It's less trivial then it sounds, depending on where the DOI is given - usually when it's somewhere within the actual text, Zotero does well, but in the header or footer of a page pdftotext may not catch it.

parasbuy · January 6, 2012

OK, I understand... can this be added as a feature request? The reason is that the vast majority of DOI's on files I use are in the footer or header. I can copy/resubmit via the appropriate forum.

Also, any thoughts on the PII and PubMed questions above?

Thank you.
Paras.

mronkko · January 6, 2012

The version of pdftotxt that is included in Zotero 3 can find the DOIs on the example items.

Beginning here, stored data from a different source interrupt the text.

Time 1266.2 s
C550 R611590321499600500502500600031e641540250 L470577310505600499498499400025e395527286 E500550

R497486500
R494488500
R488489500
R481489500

So the problem is not there but in Zotero code if these items are not recognized.

t3080-la0003:Downloads mronkko$ ~/Documents/Research/Zotero/pdftotext-MacIntel science-10.pdf /dev/stdout | grep -i doi
Error: No paper information available - using defaults
doi:10.1016/j.ultrasmedbio.2008.05.006
t3080-la0003:Downloads mronkko$ ~/Documents/Research/Zotero/pdftotext-MacIntel science-4.pdf /dev/stdout | grep -i doi
Error: No paper information available - using defaults
Vol. 181, 861-866, February 2009 Printed in U.S.A. DOI:10.1016/j.juro.2008.10.066
t3080-la0003:Downloads mronkko$ ~/Documents/Research/Zotero/pdftotext-MacIntel science-62.pdf /dev/stdout | grep -i doi
Error: No paper information available - using defaults
0041-624X/$ - see front matter ? 2006 Elsevier B.V. All rights reserved. doi:10.1016/j.ultras.2006.06.036

I think that PII is a good feature request.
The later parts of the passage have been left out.